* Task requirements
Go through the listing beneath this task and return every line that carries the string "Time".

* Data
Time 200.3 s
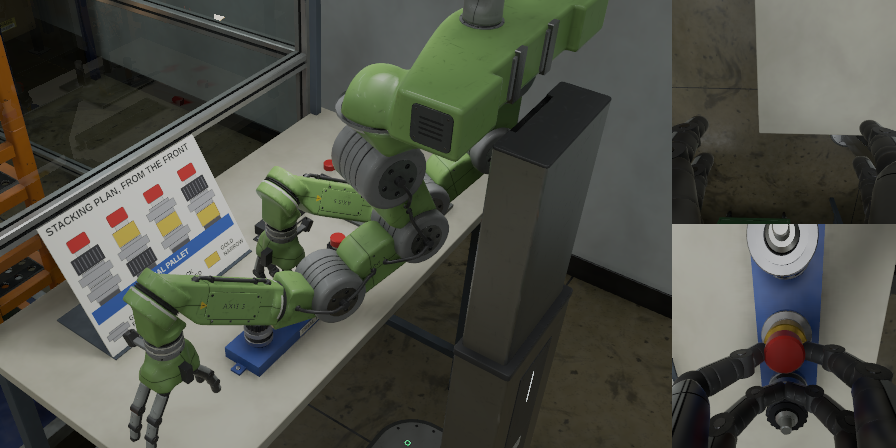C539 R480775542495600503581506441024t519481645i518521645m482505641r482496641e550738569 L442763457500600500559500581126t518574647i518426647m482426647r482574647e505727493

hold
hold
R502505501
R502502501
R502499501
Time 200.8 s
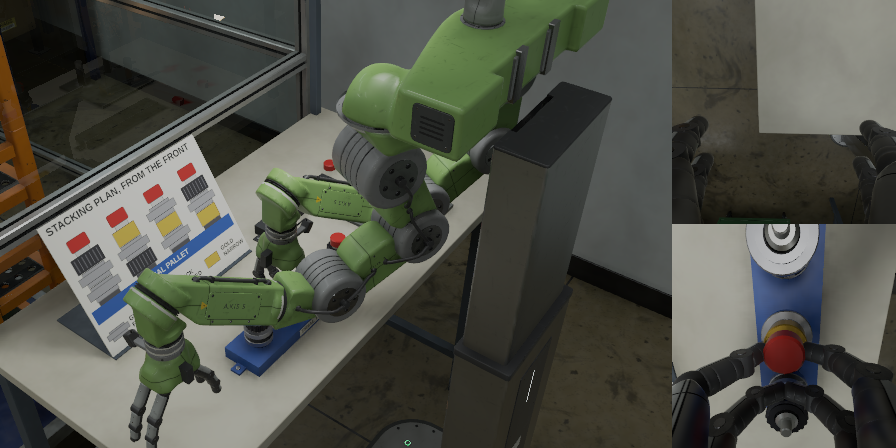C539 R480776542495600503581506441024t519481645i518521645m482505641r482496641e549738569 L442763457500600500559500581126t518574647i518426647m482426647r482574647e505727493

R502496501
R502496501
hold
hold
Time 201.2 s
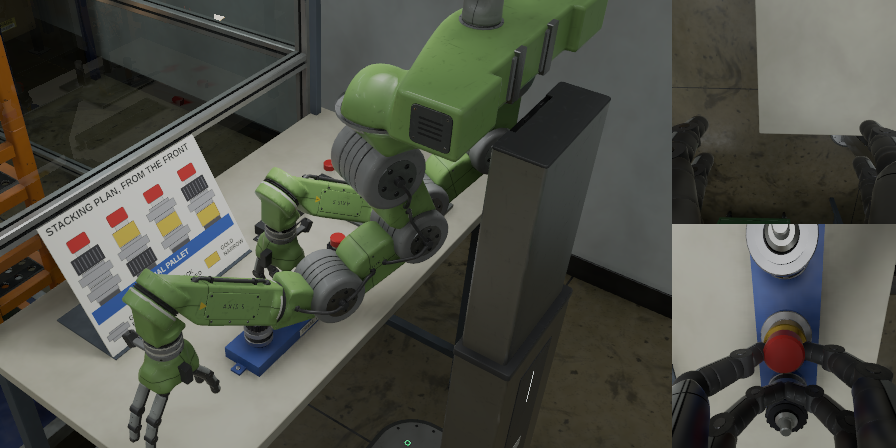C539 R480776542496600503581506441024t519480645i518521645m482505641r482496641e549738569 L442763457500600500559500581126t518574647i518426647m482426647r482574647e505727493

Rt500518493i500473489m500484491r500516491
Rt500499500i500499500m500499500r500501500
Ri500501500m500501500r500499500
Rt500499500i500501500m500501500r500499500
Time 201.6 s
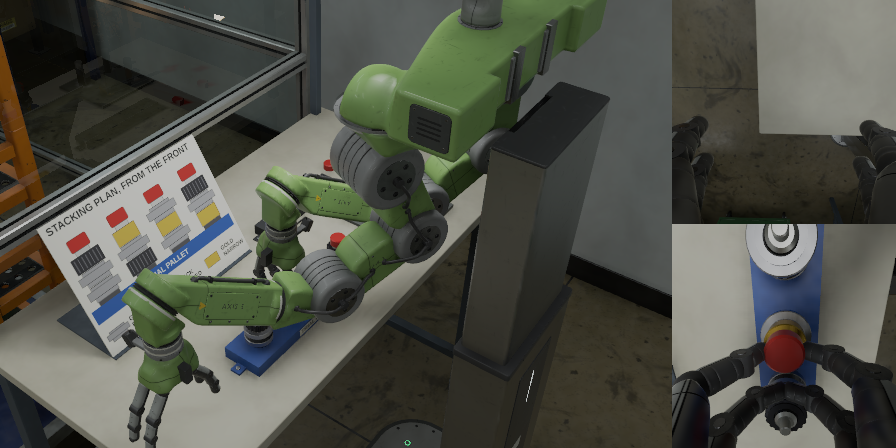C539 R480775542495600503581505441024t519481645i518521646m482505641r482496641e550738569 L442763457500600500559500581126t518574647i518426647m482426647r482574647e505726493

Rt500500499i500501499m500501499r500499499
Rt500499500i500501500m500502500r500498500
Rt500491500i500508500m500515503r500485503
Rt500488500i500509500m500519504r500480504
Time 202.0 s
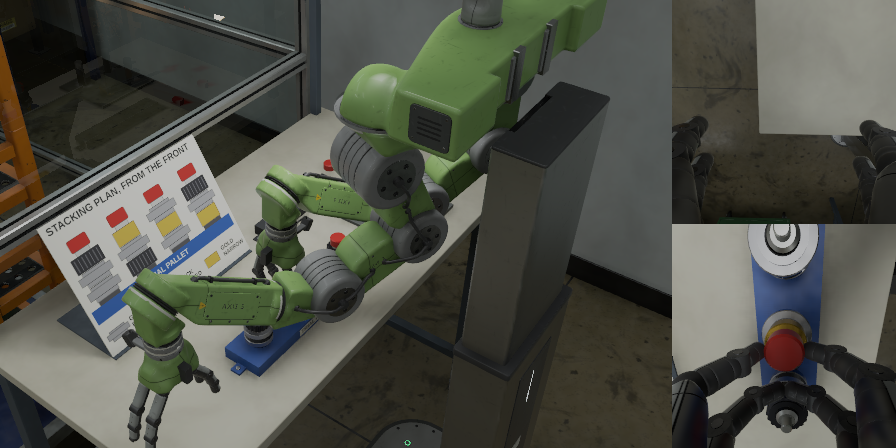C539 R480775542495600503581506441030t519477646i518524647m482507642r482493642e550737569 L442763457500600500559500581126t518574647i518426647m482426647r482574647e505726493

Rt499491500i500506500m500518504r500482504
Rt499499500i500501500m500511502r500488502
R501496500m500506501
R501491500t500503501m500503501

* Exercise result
Time 200.3 s
Time 200.8 s
Time 201.2 s
Time 201.6 s
Time 202.0 s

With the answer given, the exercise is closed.